In the new report, seen by the Financial Times Deutschland newspaper, the energy transition would cost around €1.2 billion a year, as opposed to "at least €2 billion."

The new estimate flies in the face of a 10-year-plan presented by Germany's four high-voltage electricity operators (Tennet, Amprion, 50Hertz, and TransnetBW) at the end of May, which said that expanding Germany's electricity network to cope with the transition would cost €20 billion over the next decade.

The national grid needs to be beefed up to carry electricity generated by solar and wind power to replace, in part, nuclear power, which Germany has decided to abandon by 2022.

For example, operators had planned to expand internal European electricity trade anyway, with or without the nuclear shutdown, at a cost of €180 million a year. This cost was simply included in the operators' estimate of the transition.

By the same token, yearly repair expenses of €60 million were also factored into the cost of the nuclear shutdown, even though this money would have to be spent anyway.
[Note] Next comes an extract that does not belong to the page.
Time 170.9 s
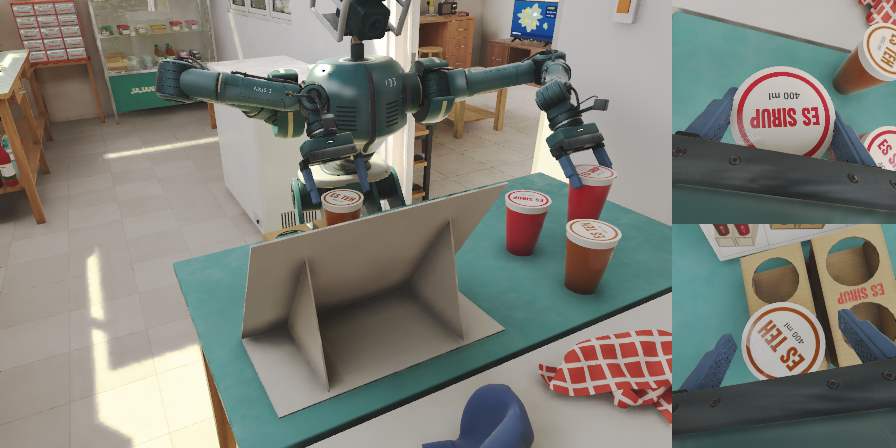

On top of this, the planned grid expansion could save money in the future, according the agency, because it would avoid energy bottlenecks. "It is intuitively plausible that the investment in the development could pay for itself, at least in individual cases, quite quickly," agency head Jochen Homann said in the report.

For instance, the €20 million investment in the Thuringia electricity line would could save €47 million a year.

However, if local protests get their way in certain regions and force authorities to bury cables underground, the cost of certain expansions could multiply fourfold.